Luciano Violante, ex magistrato e dirigente post comunista di rango, dice chiaro e tondo che la procura di Milano non doveva pubblicare le intercettazioni delle telefonate di Silvio Berlusconi, che il Parlamento non aveva autorizzato, come prescrive la legge. L'ambasciatore Sergio Romano in un articolo di fondo del Corriere della Sera ricorda che il tentativo di sostituire le piazze alle Aule parlamentari ha l'effetto di delegittimare le istituzioni e di demotivare l'elettorato. Si tratta di voci autorevoli, cui non fa difetto la conoscenza della storia più o meno recente – diciamo dal Terrore giacobino a quello di Mani pulite – e che si affiancano ad altre, per esempio a quelle della Conferenza episcopale e, in qualche caso, di amministratori regionali o locali del Partito democratico, da Torino a Firenze.
Voci che rifiutano coralmente una lettura della politica attraverso gli occhiali del giustizialismo e una sua parodia recitata attraverso agitazioni peraltro assai poco partecipate. Voci autorevoli che appaiono però isolate, in un clima mediatico ossessionato dalla rappresentazione di uno scontro descritto con compiacimento come prossimo a una specie di guerra civile.
Tuttavia la voce del buon senso è destinata a ottenere un ascolto crescente: è difficile, per chi punta alla drammatizzazione estrema, tenere costantemente al diapason il livello dell'allarmismo.

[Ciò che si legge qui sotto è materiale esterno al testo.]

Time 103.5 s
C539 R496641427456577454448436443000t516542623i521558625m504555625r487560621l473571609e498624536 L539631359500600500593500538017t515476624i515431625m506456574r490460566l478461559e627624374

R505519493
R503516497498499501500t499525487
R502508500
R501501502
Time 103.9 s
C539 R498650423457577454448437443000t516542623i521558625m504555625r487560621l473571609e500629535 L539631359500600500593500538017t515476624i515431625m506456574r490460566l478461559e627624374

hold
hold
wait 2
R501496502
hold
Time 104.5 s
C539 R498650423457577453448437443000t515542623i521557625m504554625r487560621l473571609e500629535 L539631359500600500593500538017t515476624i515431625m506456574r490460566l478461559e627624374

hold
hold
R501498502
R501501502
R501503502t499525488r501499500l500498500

Sono mesi che, per esempio, Repubblica dipinge con protervia come “decisiva” ogni votazione in Aula (quasi fosse l'anticamera del crollo dell'esecutivo), e ogni manifestazione di dissenso come preannuncio della catastrofe finale. Ora si descrivono modeste mobilitazioni di parte, dal tono esplicitamente antiparlamentare, come espressione di una indignazione pressoché universale, senza rendersi conto che questa amplificazione artificiosa finisce per immiserire lo stesso messaggio che si intende lanciare.

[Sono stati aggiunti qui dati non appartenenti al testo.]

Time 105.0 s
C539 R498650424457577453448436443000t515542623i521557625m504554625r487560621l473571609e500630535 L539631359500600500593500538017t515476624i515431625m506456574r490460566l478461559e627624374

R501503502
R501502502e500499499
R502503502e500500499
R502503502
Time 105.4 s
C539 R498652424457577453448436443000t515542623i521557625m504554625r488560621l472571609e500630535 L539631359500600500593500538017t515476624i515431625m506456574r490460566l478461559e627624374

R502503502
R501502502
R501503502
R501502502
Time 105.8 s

Quando la stanchezza per questo clima, che già comincia ad affermarsi, avrà preso il sopravvento, ci sarà spazio per il “partito degli autorevoli”, che non può che avere come punto di riferimento ideale la presidenza della Repubblica, la quale insiste da sempre sull'esigenza di non disperdere il senso dell'interesse nazionale nell'esasperazione rissosa dei contrasti. Finora i partigiani della rissa hanno fatto spallucce, hanno persino cercato di strumentalizzare gli appelli autorevoli alla pacificazione interpretandoli a senso unico, ma intanto l'acqua in cui nuotano diventa sempre più bassa. La raffigurazione di un'Italia attanagliata nella guerra tra la procura milanese che “ha sempre ragione” anche quando non rispetta la legge e il Parlamento, perché rappresenta la volontà popolare, e un esecutivo delegittimato e privo di qualunque sostegno se non quello di una maggioranza parlamentare definita come raccogliticcia, immorale o addirittura corrotta, sta stancando tutti, non mobilita più le mitiche “masse popolari” e non ha più la presa di un tempo anche su settori delle classi dirigenti, e proprio di questo è espressione il “partito degli autorevoli”.

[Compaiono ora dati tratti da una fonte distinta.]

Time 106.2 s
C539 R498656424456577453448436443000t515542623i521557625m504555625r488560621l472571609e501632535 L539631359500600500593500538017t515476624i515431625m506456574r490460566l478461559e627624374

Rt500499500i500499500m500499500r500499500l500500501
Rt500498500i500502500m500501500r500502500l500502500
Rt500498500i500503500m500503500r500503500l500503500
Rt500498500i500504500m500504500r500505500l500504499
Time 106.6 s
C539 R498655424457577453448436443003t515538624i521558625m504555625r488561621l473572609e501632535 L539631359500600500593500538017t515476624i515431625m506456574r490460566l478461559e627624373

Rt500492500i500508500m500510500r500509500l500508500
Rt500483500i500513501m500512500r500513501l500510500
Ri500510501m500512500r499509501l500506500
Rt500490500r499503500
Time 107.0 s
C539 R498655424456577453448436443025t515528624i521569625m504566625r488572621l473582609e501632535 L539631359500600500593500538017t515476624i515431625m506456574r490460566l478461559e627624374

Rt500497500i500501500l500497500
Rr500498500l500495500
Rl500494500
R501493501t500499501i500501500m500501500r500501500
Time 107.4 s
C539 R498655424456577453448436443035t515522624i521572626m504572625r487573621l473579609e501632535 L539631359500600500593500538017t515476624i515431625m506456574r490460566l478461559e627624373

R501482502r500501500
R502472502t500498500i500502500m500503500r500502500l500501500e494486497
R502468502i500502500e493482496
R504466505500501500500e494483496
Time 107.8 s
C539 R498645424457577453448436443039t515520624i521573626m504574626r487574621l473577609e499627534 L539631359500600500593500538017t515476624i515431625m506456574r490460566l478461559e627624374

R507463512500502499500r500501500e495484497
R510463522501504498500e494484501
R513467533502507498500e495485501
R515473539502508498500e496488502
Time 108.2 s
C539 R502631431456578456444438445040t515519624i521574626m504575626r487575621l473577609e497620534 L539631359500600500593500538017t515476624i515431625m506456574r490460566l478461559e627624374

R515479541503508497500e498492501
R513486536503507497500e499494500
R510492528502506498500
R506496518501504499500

Naturalmente dipenderà da tanti fattori, compresa la capacità della maggioranza di tenere i nervi saldi, di difendere le proprie prerogative senza arroganza e senza cadere nella trappola della rissa permanente, se il decorso sarà favorevole. I rinfocolatori sono sempre in azione e non molleranno la presa, che però si fa di giorno in giorno meno efficace. Si può riaprire lo spazio per un ritorno alla politica come confronto di idee, ma questo spazio va riempito da iniziative costruttive, prima che si richiuda nuovamente.